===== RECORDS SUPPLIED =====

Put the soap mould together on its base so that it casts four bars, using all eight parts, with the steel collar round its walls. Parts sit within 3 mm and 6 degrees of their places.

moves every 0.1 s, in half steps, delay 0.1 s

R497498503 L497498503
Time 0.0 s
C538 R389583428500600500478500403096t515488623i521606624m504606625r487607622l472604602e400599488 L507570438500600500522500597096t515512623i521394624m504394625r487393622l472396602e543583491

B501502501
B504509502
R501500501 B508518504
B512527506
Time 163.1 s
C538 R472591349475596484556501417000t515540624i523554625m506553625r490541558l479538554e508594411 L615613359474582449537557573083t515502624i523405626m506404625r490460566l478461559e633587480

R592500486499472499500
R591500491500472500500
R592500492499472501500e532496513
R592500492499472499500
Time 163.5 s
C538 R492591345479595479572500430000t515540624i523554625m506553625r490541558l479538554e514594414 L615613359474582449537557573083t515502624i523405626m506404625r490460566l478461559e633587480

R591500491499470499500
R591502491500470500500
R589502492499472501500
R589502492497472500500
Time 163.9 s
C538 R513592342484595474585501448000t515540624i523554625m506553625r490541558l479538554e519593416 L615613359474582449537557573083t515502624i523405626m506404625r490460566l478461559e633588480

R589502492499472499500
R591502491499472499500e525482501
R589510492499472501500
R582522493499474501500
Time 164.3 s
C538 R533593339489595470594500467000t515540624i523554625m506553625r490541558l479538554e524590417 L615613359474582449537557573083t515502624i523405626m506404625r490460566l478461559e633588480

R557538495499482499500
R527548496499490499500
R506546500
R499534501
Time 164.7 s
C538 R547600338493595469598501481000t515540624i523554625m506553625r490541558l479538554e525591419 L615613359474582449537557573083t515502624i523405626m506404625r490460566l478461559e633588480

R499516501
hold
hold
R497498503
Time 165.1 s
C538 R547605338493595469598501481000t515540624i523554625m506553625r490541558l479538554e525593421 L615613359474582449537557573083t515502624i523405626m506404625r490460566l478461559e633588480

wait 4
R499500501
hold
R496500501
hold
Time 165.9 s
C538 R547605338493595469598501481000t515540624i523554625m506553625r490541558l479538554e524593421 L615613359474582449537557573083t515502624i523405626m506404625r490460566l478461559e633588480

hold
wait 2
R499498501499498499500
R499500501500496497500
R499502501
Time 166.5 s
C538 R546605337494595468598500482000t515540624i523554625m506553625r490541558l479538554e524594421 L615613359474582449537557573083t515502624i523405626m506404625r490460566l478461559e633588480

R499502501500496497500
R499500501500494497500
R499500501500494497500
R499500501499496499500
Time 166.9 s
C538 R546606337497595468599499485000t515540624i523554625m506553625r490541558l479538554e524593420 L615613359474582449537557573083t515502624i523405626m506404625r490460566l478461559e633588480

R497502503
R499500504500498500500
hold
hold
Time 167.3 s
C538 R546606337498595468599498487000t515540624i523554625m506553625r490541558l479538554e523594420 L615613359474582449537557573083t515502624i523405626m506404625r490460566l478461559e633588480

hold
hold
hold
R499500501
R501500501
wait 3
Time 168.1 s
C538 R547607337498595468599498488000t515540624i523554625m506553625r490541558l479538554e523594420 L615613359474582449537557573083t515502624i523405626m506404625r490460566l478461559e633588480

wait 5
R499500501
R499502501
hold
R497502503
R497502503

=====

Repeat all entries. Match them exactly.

Put the soap mould together on its base so that it casts four bars, using all eight parts, with the steel collar round its walls. Parts sit within 3 mm and 6 degrees of their places.

moves every 0.1 s, in half steps, delay 0.1 s

R497498503 L497498503
Time 0.0 s
C538 R389583428500600500478500403096t515488623i521606624m504606625r487607622l472604602e400599488 L507570438500600500522500597096t515512623i521394624m504394625r487393622l472396602e543583491

B501502501
B504509502
R501500501 B508518504
B512527506
Time 163.1 s
C538 R472591349475596484556501417000t515540624i523554625m506553625r490541558l479538554e508594411 L615613359474582449537557573083t515502624i523405626m506404625r490460566l478461559e633587480

R592500486499472499500
R591500491500472500500
R592500492499472501500e532496513
R592500492499472499500
Time 163.5 s
C538 R492591345479595479572500430000t515540624i523554625m506553625r490541558l479538554e514594414 L615613359474582449537557573083t515502624i523405626m506404625r490460566l478461559e633587480

R591500491499470499500
R591502491500470500500
R589502492499472501500
R589502492497472500500
Time 163.9 s
C538 R513592342484595474585501448000t515540624i523554625m506553625r490541558l479538554e519593416 L615613359474582449537557573083t515502624i523405626m506404625r490460566l478461559e633588480

R589502492499472499500
R591502491499472499500e525482501
R589510492499472501500
R582522493499474501500
Time 164.3 s
C538 R533593339489595470594500467000t515540624i523554625m506553625r490541558l479538554e524590417 L615613359474582449537557573083t515502624i523405626m506404625r490460566l478461559e633588480

R557538495499482499500
R527548496499490499500
R506546500
R499534501
Time 164.7 s
C538 R547600338493595469598501481000t515540624i523554625m506553625r490541558l479538554e525591419 L615613359474582449537557573083t515502624i523405626m506404625r490460566l478461559e633588480

R499516501
hold
hold
R497498503
Time 165.1 s
C538 R547605338493595469598501481000t515540624i523554625m506553625r490541558l479538554e525593421 L615613359474582449537557573083t515502624i523405626m506404625r490460566l478461559e633588480

wait 4
R499500501
hold
R496500501
hold
Time 165.9 s
C538 R547605338493595469598501481000t515540624i523554625m506553625r490541558l479538554e524593421 L615613359474582449537557573083t515502624i523405626m506404625r490460566l478461559e633588480

hold
wait 2
R499498501499498499500
R499500501500496497500
R499502501
Time 166.5 s
C538 R546605337494595468598500482000t515540624i523554625m506553625r490541558l479538554e524594421 L615613359474582449537557573083t515502624i523405626m506404625r490460566l478461559e633588480

R499502501500496497500
R499500501500494497500
R499500501500494497500
R499500501499496499500
Time 166.9 s
C538 R546606337497595468599499485000t515540624i523554625m506553625r490541558l479538554e524593420 L615613359474582449537557573083t515502624i523405626m506404625r490460566l478461559e633588480

R497502503
R499500504500498500500
hold
hold
Time 167.3 s
C538 R546606337498595468599498487000t515540624i523554625m506553625r490541558l479538554e523594420 L615613359474582449537557573083t515502624i523405626m506404625r490460566l478461559e633588480

hold
hold
hold
R499500501
R501500501
wait 3
Time 168.1 s
C538 R547607337498595468599498488000t515540624i523554625m506553625r490541558l479538554e523594420 L615613359474582449537557573083t515502624i523405626m506404625r490460566l478461559e633588480

wait 5
R499500501
R499502501
hold
R497502503
R497502503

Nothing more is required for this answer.